Le châssis double berceau en acier accompagne sans trahir. 220 kg tous pleins faits, une fourche de 41 mm avec 130 mm de débattement, un mono-amortisseur équivalent à l'arrière : rien de révolutionnaire, mais une cohérence d'ensemble qui fonctionne. La selle à 815 mm n'exclut pas les gabarits moyens, et la position de conduite légèrement penchée vers l'avant reste naturelle sur la durée. En ville, la moto tourne court, se glisse dans la circulation sans effort, et la souplesse du moteur autorise les rapports longs même à basse vitesse. Sur route ouverte, le train avant se montre précis et les enchaînements de virages arrivent avec fluidité. Attention toutefois sur revêtement dégradé : l'arrière peut se montrer remuant quand on pousse. Les freins, deux disques de 300 mm à l'avant avec étriers deux pistons, un disque de 240 mm derrière, travaillent avec progressivité. L'arrière manque un peu de mordant, mais rien d'alarmant.
Côté équipement, la ZR-7 ne lésine pas : jauge à carburant, béquille centrale, crochets d'arrimage, rangement sous la selle pour un antivol en U. Ce sont des détails qui pèsent dans le choix d'une moto du quotidien. Le seul regret vient du réglage de chaîne, passé à un système classique alors que la version précédente proposait un élégant réglage par excentrique.
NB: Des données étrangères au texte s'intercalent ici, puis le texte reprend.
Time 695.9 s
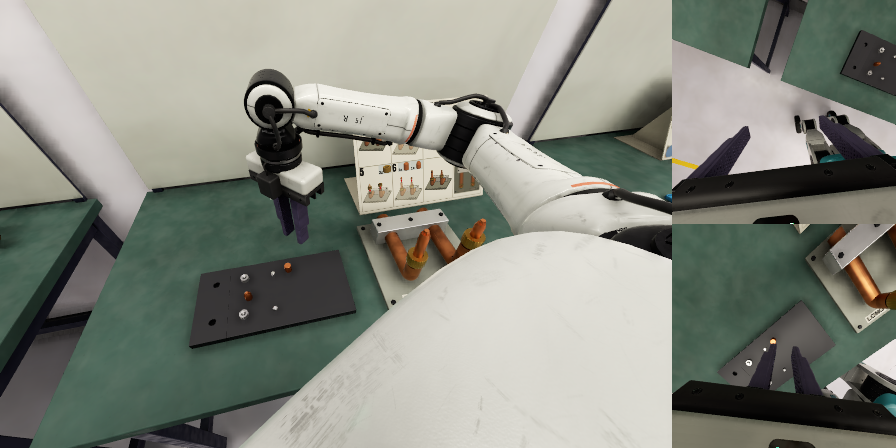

Anecdotique, mais symptomatique d'une rationalisation qui fait grincer les puristes. Pour les grands rouleurs, la version S avec son carénage de tête de fourche offre une protection bienvenue sur les étapes autoroutières.
La ZR-7 ne cherche pas à en mettre plein les yeux. Elle assume une mécanique datée, un style sobre, et une vocation polyvalente sans prétention sportive. C'est exactement ce qui peut rebuter certains acheteurs attirés par l'image des supersportives dérivées, et séduire tous les autres : les utilisateurs réguliers qui veulent une moto fiable, engageante sans être épuisante, et suffisamment dotée pour servir aussi bien en semaine que le week-end sur les petites routes. Un roadster honnête, taillé pour ceux qui roulent vraiment.